Is this the correct way to do this? None of the examples I found on the web use the then call on sendKeys .

And why does the first code work on Windows and not on OS X? Am I missing something? Is there a better way to do this?

Edit : Is this possibly related to the handling of native keyboard events on OS X? The Protractor documentation at http://angular.github.io/protractor/#/api?view=webdriver.WebElement.prototype.sendKeys has the following:

Note: On browsers where native keyboard events are not yet supported (eg Firefox on OS X), key events will be synthesized. Special punctionation keys will be synthesized according to a standard QWERTY en-us keyboard layout.

Since sendKeys returns a promise, it's asynchronous (as you know) and is liable to happen later than expected on any machine. I strongly suspect that if you ran the test 1000 times on Windows, it would fail at least a few times for the same reason.

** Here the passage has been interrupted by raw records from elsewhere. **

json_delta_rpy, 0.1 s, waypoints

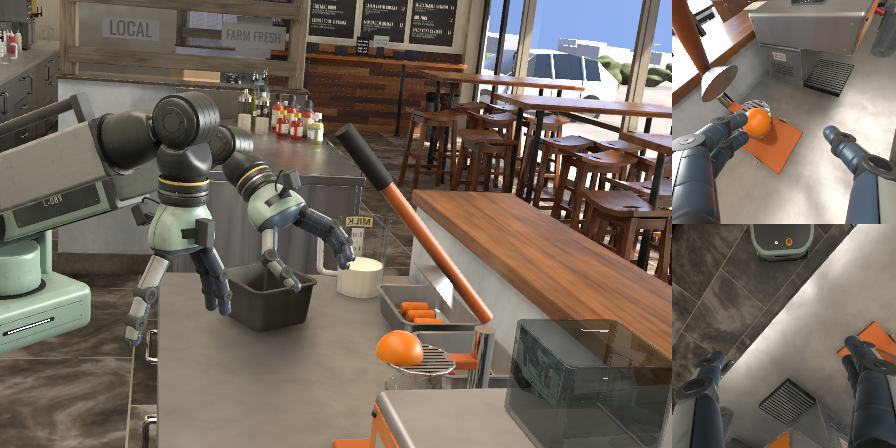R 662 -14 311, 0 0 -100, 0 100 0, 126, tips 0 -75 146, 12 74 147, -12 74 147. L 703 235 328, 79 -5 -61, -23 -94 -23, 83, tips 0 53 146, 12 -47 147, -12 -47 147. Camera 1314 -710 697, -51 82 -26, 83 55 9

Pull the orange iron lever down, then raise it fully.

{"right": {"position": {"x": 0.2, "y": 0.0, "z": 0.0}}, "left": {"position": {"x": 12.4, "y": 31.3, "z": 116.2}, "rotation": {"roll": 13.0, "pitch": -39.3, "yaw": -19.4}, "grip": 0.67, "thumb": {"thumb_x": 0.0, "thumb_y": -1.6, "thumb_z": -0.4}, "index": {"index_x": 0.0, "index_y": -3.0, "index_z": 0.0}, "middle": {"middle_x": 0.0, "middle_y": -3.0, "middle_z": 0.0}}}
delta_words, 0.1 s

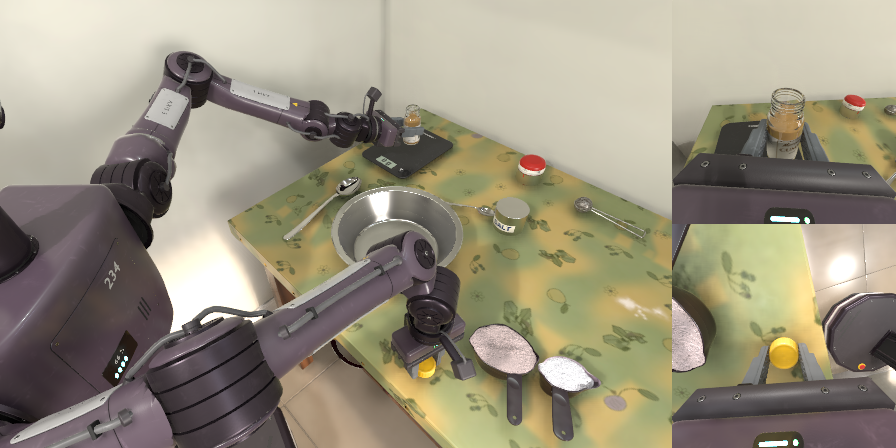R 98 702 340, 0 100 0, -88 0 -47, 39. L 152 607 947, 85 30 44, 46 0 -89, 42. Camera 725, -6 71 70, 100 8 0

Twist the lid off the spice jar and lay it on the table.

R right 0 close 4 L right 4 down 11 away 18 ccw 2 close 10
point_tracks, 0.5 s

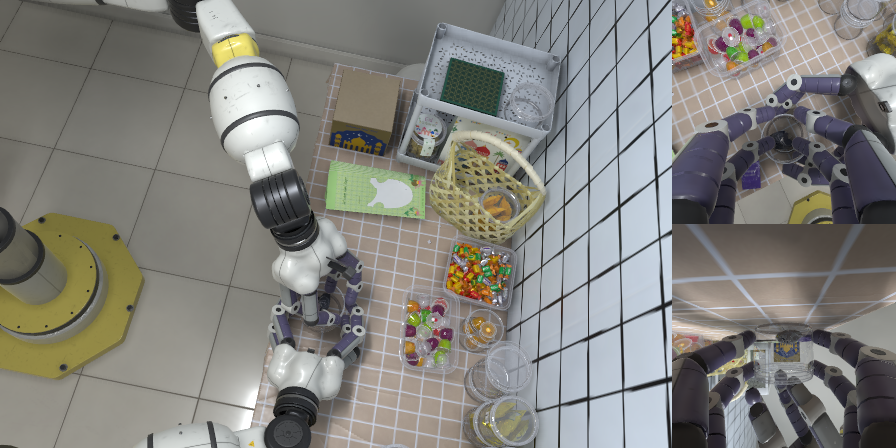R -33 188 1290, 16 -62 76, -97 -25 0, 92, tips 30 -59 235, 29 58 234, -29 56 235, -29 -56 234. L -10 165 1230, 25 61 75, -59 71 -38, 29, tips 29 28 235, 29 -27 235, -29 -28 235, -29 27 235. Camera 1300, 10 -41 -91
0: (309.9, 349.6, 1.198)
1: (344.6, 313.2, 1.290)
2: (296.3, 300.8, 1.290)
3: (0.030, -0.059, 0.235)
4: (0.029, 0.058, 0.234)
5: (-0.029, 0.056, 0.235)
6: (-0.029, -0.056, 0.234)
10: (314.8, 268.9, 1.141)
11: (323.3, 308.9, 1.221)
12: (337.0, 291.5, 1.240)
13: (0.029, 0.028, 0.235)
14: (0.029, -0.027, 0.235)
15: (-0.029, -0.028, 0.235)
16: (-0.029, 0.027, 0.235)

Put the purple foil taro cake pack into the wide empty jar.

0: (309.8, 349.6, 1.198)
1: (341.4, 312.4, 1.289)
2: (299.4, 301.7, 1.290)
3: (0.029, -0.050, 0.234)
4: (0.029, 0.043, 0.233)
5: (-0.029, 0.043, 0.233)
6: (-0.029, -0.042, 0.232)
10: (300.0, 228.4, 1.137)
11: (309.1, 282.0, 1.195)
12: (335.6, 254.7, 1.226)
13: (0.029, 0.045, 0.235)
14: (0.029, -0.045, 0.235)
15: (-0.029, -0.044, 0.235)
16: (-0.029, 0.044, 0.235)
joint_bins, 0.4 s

I've almost died of old age trying to find a "best practice" for cases like this, and I don't think there is one, other than what you're already doing. Many of my Protractor tests that rely on promise-returning actions end up being long strings of then() statements with anonymous functions inside. See the link:

How to assign count of rows or getText to a variable in Protractor

Basically, if you don't force Protractor to do things in the right order, then five times out of ten they will happen in the wrong order.